映画で楽しむ世界史

映画、演劇、オペラを題材に世界史を学ぶ、語ることが楽しくなりました

パリは騒ぐ「レ・ミゼラブル」

2013-03-18 18:54:18 | 舞台はフランス・ベネルックス
映画「レ・ミゼラブル」

世界の文学史上、ヴィクトル・ユゴーの「レ・ミゼラブル」は、その長編ぶりや時代背景の設定ぶりから
「戦争と平和」と並ぶものと言う人もいるが、「戦争と平和」よりはずっと大衆的で、
波乱万丈のストーリーを売物にする通俗小説に近いように思う。

しかし確かに面白い。だからこそ、エンタテインメント・ビジネスが取上げやすいのだろう。
今回は何とミュージカルが大ヒットし、それを映画化したものも大変評判が良い・・・・・
この前の「オペラ座の怪人」に続きパリ物はヒット確実といったところだろうか。

あれだけの、「七転び八起き」のストーリーをどうやってミュージカルに纏めるのか、
興味津津、結果は、主軸となるストーリーをきっちり通して、枝葉を思い切って落とし、
大変分かり易く纏めたことが成功の秘訣だろう・・・勿論成功のカギはこれだけでなく、
何といっても音楽、舞台構成、俳優の力量等が大きいのだが・・・。


それにしても、一点だけ歴史事項を押さえておきたい。

それは、コゼットが恋するマリウスやその仲間(共和派の秘密結社のアンジョルラスなど)
が起こした武装蜂起は、1833年の「6月暴動」と呼ばれるものということ。

そもそもナポレオン没落後のフランスで、
復古王政(=ブルボン王家のルイ18世やシャルル10世の統治)が旨く行く筈がない。

旧態に戻ることしか頭にない貴族・聖職者たちに対し、
「市民」革命で眼を覚ましたブルジョア階級は産業革命に遅れまいと、ありったけの商売心を振り回し、
権利意識に目覚め社会主義思想にも巡り合った労働者階級が、声高に社会改革を叫ぶ
・・・世の中は喧騒、落ち着きがなく何が起きてもおかしくない状況。

1830年7月に起きた民衆蜂起「7月革命=栄光の3日」(ドラクロアの絵「民衆を導く自由の女神像」のとき)が起き、
この時は何とか王家筋の交代(人気のあるオルレアン家のルイ・フィリップ)と憲法修正で乗り切るが、
市民・庶民の不平不満は溜まったまま。

1831年にはリヨンで労働者葬儀、各地の社会改革派=政治結社は勢いずく。
そして1833年5月、政府を批判し人気の高いラマルク将軍が死去(死因は当時流行していたコレラ)。

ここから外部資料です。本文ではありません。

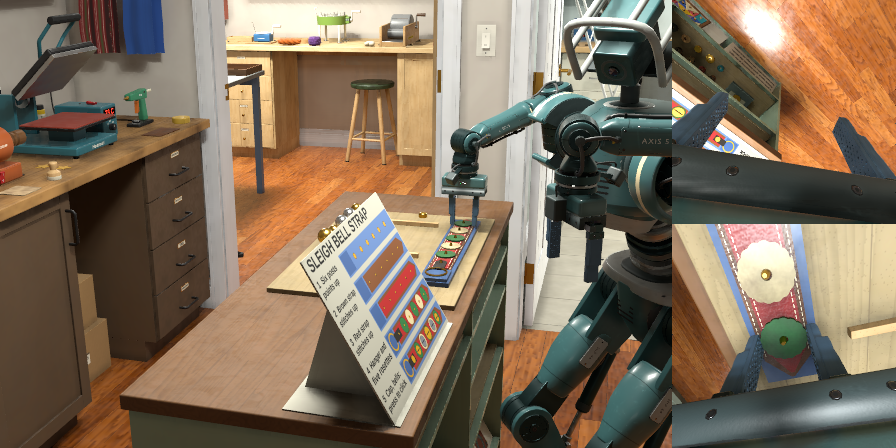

葬儀が進み、一般市民が多くなるにつれ、ラマルク支持派は「共和国万歳」を唱え、
警戒に当たった軍と衝突、急進派若者たちはバリケードを築いて抵抗する。
とはいえ暴動はすぐに鎮圧されて広がらなかったが、約800人の死傷者が出たという。

この「6月暴動」は、日本の世界史の教科書や用語集には載ってない。
ユーゴーはラマルク将軍に期待するところがあったようで、
ついつい詳しく書きたかったのだろう。